A tile map is a map in which each region is represented by a single
tile of the same shape and size. For example, a square tile map of the
United States would consist of square tiles of the same size for each
state, regardless of the geographic area of each state. When creating a
tile map, the goal is to arrange tiles in a manner that preserves local
relationships between regions, as well as the overall shape of the
original map. Using a tile map is advantageous when trying to visualize
data where the importance of a region does not depend on the geographic
area of the region. Tile maps prevent regions with large areas from
dominating a map and prevent regions with small areas from going
unnoticed. The tilemaps
package implements an algorithm for
creating tile maps that was proposed by Graham McNeill and Scott Hale in
the paper “Generating Tile Maps” (2017). The package allows the
user to generate a single tile map or many tile maps, which can be
compared by using cost functions or by plotting the maps.
To create a single tile map, the generate_map()
function
can be used. In the following example, a tile map with flat-topped
hexagons is generated for the contiguous United States using the
governors
dataset, which is part of the
tilemaps
package.
governors <- governors %>%
mutate(tile_map = generate_map(geometry, square = FALSE, flat_topped = TRUE))
#> Warning: There was 1 warning in `stopifnot()`.
#> ℹ In argument: `tile_map = generate_map(geometry, square = FALSE, flat_topped =
#> TRUE)`.
#> Caused by warning:
#> ! The `neimode` argument of `bfs()` is deprecated as of igraph 1.3.0.
#> ℹ Please use the `mode` argument instead.
#> ℹ The deprecated feature was likely used in the tilemaps package.
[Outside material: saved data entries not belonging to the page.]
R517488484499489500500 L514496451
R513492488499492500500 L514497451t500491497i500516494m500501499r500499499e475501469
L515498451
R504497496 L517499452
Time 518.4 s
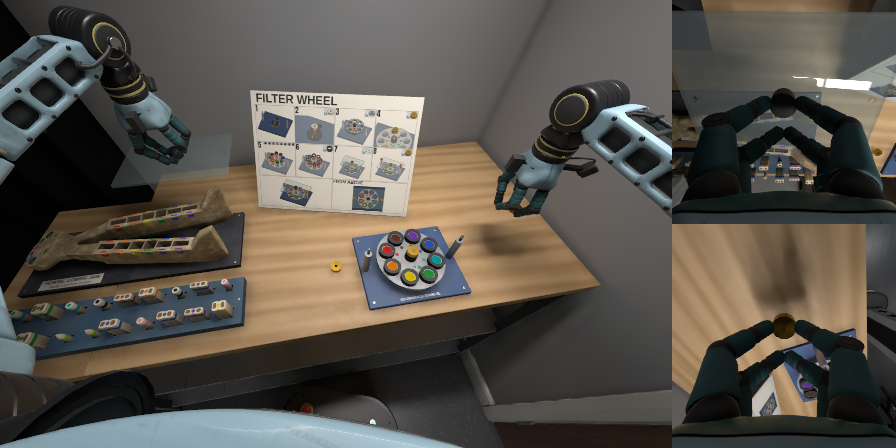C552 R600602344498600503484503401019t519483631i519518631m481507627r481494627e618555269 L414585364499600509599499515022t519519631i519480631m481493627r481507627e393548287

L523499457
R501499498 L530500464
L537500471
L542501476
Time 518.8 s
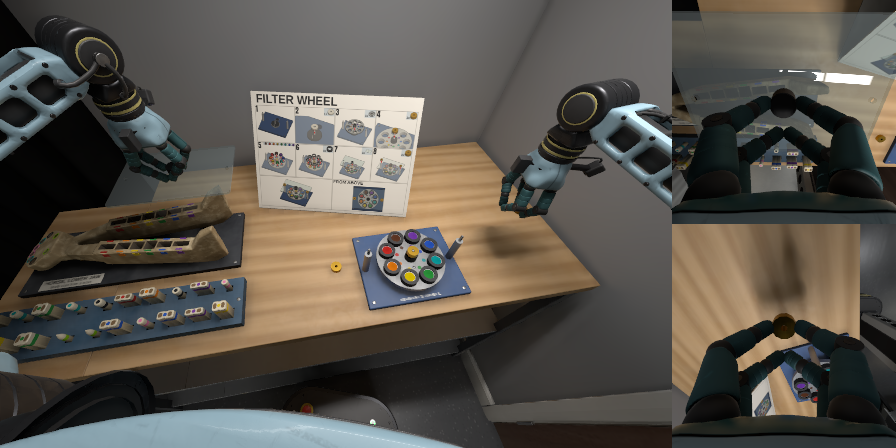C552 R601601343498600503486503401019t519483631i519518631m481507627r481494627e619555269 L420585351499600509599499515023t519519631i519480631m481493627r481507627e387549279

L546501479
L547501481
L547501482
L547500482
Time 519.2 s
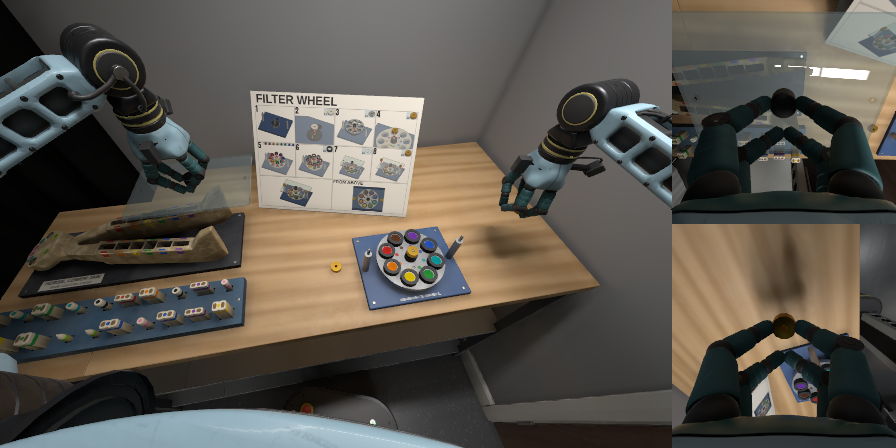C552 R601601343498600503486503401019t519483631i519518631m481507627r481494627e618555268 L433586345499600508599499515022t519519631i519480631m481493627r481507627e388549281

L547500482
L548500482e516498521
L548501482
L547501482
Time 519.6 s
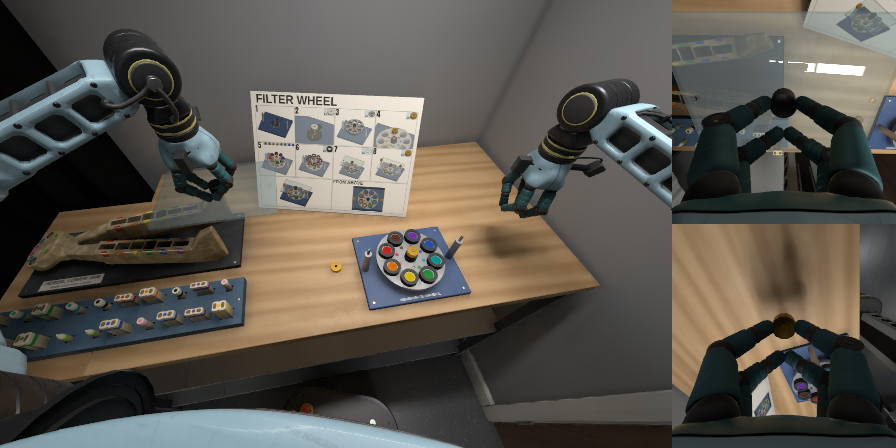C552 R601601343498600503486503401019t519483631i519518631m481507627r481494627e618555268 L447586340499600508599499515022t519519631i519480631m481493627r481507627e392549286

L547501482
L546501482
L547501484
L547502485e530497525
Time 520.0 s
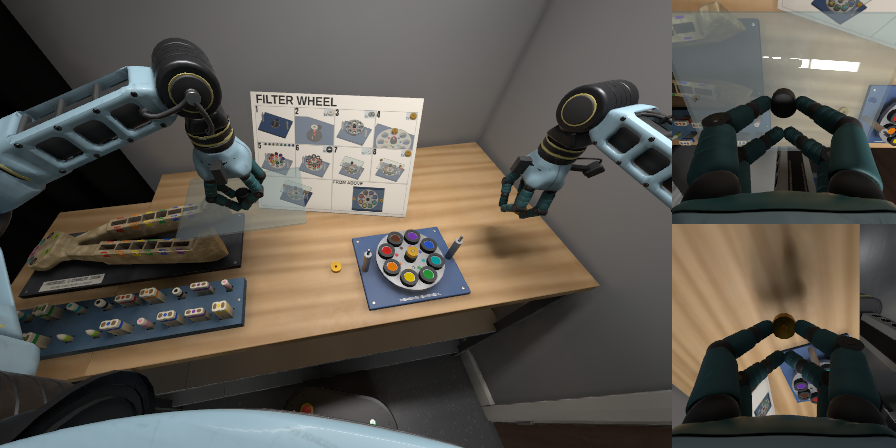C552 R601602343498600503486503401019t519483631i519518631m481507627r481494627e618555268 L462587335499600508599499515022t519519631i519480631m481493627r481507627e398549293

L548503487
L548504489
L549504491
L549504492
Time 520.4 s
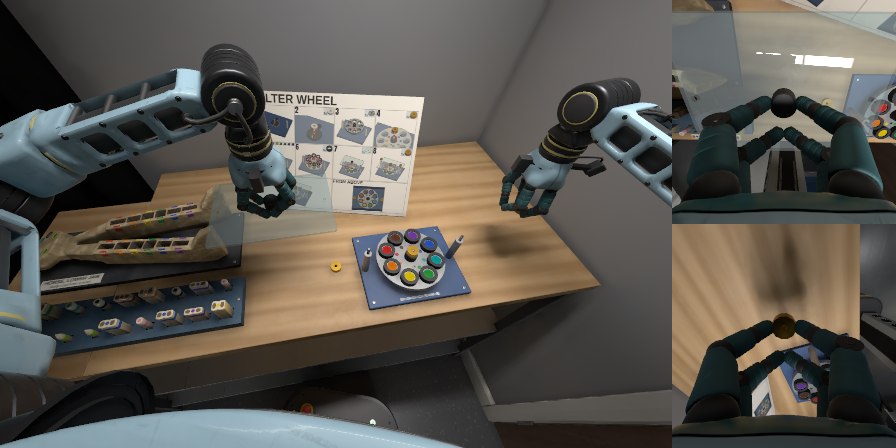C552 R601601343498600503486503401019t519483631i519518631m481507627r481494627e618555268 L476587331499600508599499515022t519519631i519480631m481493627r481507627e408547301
#> Please report the issue at <https://github.com/kaerosen/tilemaps/issues>.
ggplot(governors) +
geom_sf(aes(geometry = tile_map)) +
geom_sf_text(aes(geometry = tile_map, label = abbreviation),
fun.geometry = function(x) st_centroid(x)) +
theme_void()
The generate_map()
function requires an object of class
sfc_POLYGON
or sfc_MULTIPOLYGON
as input. If
the coordinates of the sfc
object are in terms of longitude
and latitude, the coordinates will need to be transformed to a planar
projection before creating the tile map. The square
argument controls whether the tiles are squares or hexagons, and the
flat_topped
argument controls whether or not hexagons are
flat-topped.
The generate_map()
function only works for contiguous
regions. However, after a tile map has been generated, the
create_island()
function can be used to add islands to the
layout of the tile map. The create_island()
function takes
two arguments. The first is an sfc_POLYGON
object
representing the layout of a tile map, and the second is the position of
the new island tile. The position
argument can be specified
as either a numeric vector of length 2 giving the coordinates for the
centroid of the new tile, or a string equal to “upper left”, “lower
left”, “upper right”, or “lower right” indicating in which corner of the
original tile map the new tile should be located. In the following
example, tiles for Alaska and Hawaii are added to the previously
generated tile map.
all_states <- governors %>%
add_row(abbreviation = "AK", party = "Republican",
tile_map = create_island(governors$tile_map, "lower left")) %>%
add_row(abbreviation = "HI", party = "Democrat",
tile_map = create_island(governors$tile_map, c(-12050000, 3008338)))
ggplot(all_states) +
geom_sf(aes(geometry = tile_map)) +
geom_sf_text(aes(geometry = tile_map, label = abbreviation),
fun.geometry = function(x) st_centroid(x)) +
theme_void()
Once a tile map has been created, coloring tiles according to another variable is simple. In the following code, the states are colored according to the party affiliation of the governor. This is an example of a situation where it is useful to use a tile map, instead of a regular map, because each state has only one governor, regardless of the area or population of the state.
ggplot(all_states) +
geom_sf(aes(geometry = tile_map, fill = party)) +
geom_sf_text(aes(geometry = tile_map, label = abbreviation),
fun.geometry = function(x) st_centroid(x)) +
scale_fill_brewer(palette = "Set1") +
ggtitle("Party Affiliation of United States Governors (2020)") +
theme_void()
The layout of a tile map can easily be written to a shapefile for later use or to share with others as follows.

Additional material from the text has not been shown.